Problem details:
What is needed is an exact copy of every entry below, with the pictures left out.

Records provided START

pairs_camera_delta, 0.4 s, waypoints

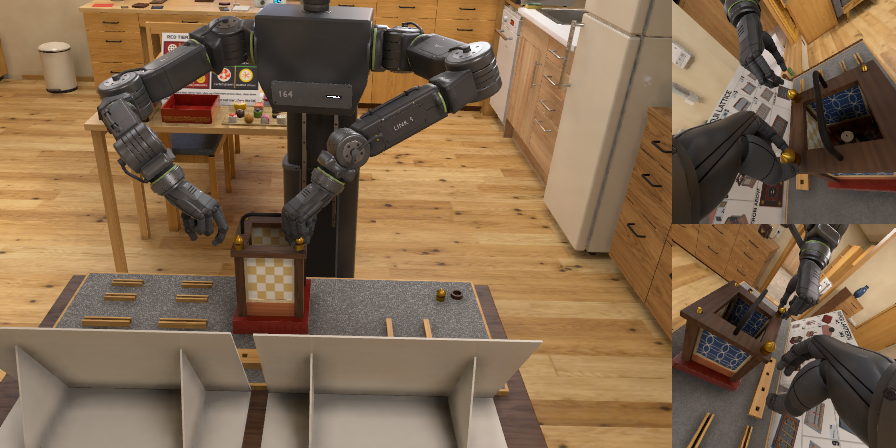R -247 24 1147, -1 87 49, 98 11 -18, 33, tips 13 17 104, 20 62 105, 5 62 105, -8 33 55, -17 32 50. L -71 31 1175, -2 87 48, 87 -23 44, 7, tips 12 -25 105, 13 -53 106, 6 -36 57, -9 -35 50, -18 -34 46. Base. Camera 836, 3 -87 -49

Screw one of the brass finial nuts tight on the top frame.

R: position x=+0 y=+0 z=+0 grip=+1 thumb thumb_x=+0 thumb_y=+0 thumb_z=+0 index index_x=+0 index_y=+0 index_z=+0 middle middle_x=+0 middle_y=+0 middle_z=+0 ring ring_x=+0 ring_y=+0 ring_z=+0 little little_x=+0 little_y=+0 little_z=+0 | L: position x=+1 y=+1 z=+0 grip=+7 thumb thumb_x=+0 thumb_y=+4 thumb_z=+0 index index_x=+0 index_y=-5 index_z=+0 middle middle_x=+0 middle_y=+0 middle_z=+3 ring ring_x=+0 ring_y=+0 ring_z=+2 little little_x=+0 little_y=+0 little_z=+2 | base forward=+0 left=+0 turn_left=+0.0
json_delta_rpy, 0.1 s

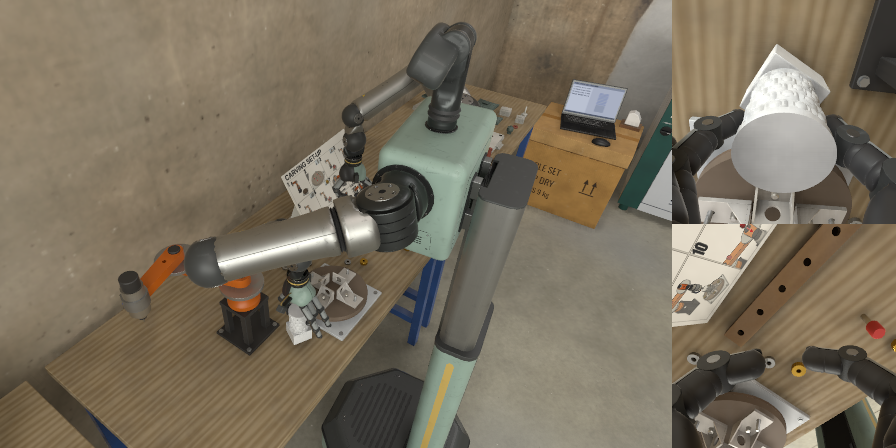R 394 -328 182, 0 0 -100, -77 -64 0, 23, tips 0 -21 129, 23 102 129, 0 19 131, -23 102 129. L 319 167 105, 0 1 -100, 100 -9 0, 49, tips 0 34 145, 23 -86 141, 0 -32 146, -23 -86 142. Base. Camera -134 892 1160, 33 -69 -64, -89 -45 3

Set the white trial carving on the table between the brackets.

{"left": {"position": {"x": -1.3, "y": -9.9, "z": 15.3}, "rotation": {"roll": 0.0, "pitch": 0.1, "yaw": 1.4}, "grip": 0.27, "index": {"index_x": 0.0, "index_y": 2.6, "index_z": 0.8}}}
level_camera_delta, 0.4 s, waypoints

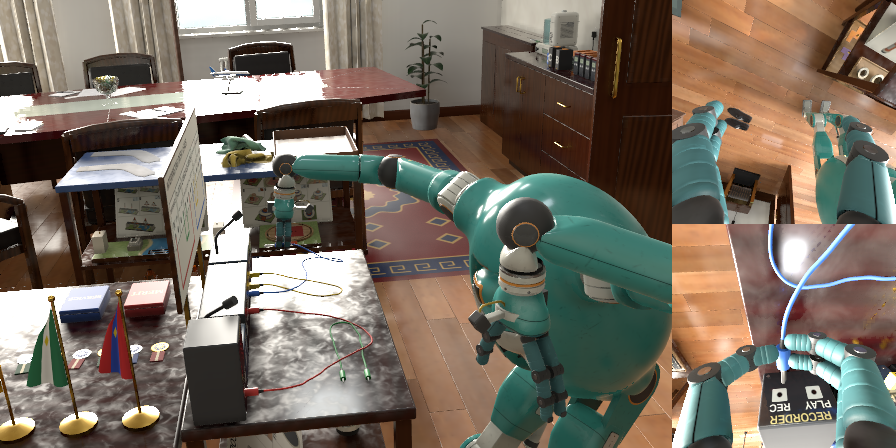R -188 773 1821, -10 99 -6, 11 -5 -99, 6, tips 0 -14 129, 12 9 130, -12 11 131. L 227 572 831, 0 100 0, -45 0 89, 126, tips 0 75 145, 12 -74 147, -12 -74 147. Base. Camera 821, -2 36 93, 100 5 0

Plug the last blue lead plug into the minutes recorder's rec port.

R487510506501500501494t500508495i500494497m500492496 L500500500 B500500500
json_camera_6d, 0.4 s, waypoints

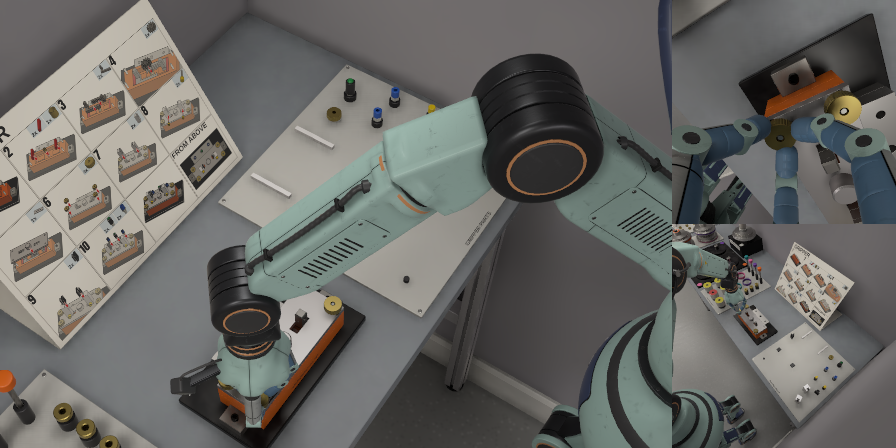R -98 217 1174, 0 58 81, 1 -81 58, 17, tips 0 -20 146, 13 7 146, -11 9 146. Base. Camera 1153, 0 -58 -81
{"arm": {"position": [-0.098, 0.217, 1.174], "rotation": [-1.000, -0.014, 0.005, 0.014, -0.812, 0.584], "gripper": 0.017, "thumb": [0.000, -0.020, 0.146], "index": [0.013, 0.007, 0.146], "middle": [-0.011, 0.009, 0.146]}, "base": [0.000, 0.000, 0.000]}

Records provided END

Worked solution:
pairs_camera_delta, 0.4 s, waypoints

R -247 24 1147, -1 87 49, 98 11 -18, 33, tips 13 17 104, 20 62 105, 5 62 105, -8 33 55, -17 32 50. L -71 31 1175, -2 87 48, 87 -23 44, 7, tips 12 -25 105, 13 -53 106, 6 -36 57, -9 -35 50, -18 -34 46. Base. Camera 836, 3 -87 -49

Screw one of the brass finial nuts tight on the top frame.

R: position x=+0 y=+0 z=+0 grip=+1 thumb thumb_x=+0 thumb_y=+0 thumb_z=+0 index index_x=+0 index_y=+0 index_z=+0 middle middle_x=+0 middle_y=+0 middle_z=+0 ring ring_x=+0 ring_y=+0 ring_z=+0 little little_x=+0 little_y=+0 little_z=+0 | L: position x=+1 y=+1 z=+0 grip=+7 thumb thumb_x=+0 thumb_y=+4 thumb_z=+0 index index_x=+0 index_y=-5 index_z=+0 middle middle_x=+0 middle_y=+0 middle_z=+3 ring ring_x=+0 ring_y=+0 ring_z=+2 little little_x=+0 little_y=+0 little_z=+2 | base forward=+0 left=+0 turn_left=+0.0
json_delta_rpy, 0.1 s

R 394 -328 182, 0 0 -100, -77 -64 0, 23, tips 0 -21 129, 23 102 129, 0 19 131, -23 102 129. L 319 167 105, 0 1 -100, 100 -9 0, 49, tips 0 34 145, 23 -86 141, 0 -32 146, -23 -86 142. Base. Camera -134 892 1160, 33 -69 -64, -89 -45 3

Set the white trial carving on the table between the brackets.

{"left": {"position": {"x": -1.3, "y": -9.9, "z": 15.3}, "rotation": {"roll": 0.0, "pitch": 0.1, "yaw": 1.4}, "grip": 0.27, "index": {"index_x": 0.0, "index_y": 2.6, "index_z": 0.8}}}
level_camera_delta, 0.4 s, waypoints

R -188 773 1821, -10 99 -6, 11 -5 -99, 6, tips 0 -14 129, 12 9 130, -12 11 131. L 227 572 831, 0 100 0, -45 0 89, 126, tips 0 75 145, 12 -74 147, -12 -74 147. Base. Camera 821, -2 36 93, 100 5 0

Plug the last blue lead plug into the minutes recorder's rec port.

R487510506501500501494t500508495i500494497m500492496 L500500500 B500500500
json_camera_6d, 0.4 s, waypoints

R -98 217 1174, 0 58 81, 1 -81 58, 17, tips 0 -20 146, 13 7 146, -11 9 146. Base. Camera 1153, 0 -58 -81
{"arm": {"position": [-0.098, 0.217, 1.174], "rotation": [-1.000, -0.014, 0.005, 0.014, -0.812, 0.584], "gripper": 0.017, "thumb": [0.000, -0.020, 0.146], "index": [0.013, 0.007, 0.146], "middle": [-0.011, 0.009, 0.146]}, "base": [0.000, 0.000, 0.000]}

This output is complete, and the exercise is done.